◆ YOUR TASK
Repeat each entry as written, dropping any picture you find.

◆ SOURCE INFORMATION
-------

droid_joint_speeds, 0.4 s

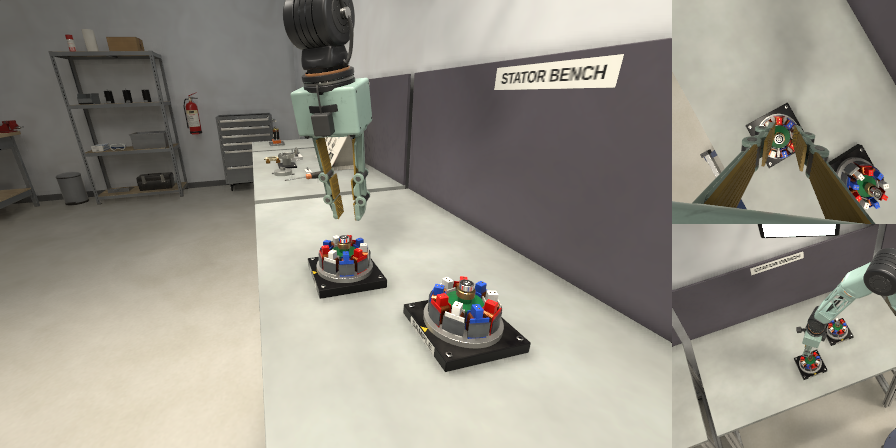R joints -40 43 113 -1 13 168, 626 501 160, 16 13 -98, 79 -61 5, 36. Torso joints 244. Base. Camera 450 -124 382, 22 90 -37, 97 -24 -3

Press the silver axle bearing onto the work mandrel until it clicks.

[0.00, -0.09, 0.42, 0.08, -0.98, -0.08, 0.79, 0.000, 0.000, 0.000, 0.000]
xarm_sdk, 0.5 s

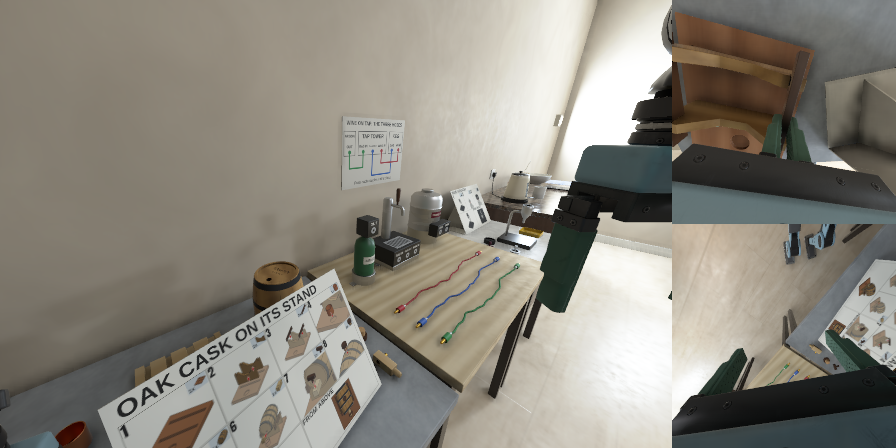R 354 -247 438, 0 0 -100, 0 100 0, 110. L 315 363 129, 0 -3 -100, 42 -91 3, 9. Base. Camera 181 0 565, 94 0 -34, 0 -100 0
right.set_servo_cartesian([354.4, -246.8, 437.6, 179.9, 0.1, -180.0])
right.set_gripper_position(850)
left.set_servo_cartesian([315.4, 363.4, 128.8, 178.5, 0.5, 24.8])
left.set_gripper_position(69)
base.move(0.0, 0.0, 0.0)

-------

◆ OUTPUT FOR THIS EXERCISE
droid_joint_speeds, 0.4 s

R joints -40 43 113 -1 13 168, 626 501 160, 16 13 -98, 79 -61 5, 36. Torso joints 244. Base. Camera 450 -124 382, 22 90 -37, 97 -24 -3

Press the silver axle bearing onto the work mandrel until it clicks.

[0.00, -0.09, 0.42, 0.08, -0.98, -0.08, 0.79, 0.000, 0.000, 0.000, 0.000]
xarm_sdk, 0.5 s

R 354 -247 438, 0 0 -100, 0 100 0, 110. L 315 363 129, 0 -3 -100, 42 -91 3, 9. Base. Camera 181 0 565, 94 0 -34, 0 -100 0
right.set_servo_cartesian([354.4, -246.8, 437.6, 179.9, 0.1, -180.0])
right.set_gripper_position(850)
left.set_servo_cartesian([315.4, 363.4, 128.8, 178.5, 0.5, 24.8])
left.set_gripper_position(69)
base.move(0.0, 0.0, 0.0)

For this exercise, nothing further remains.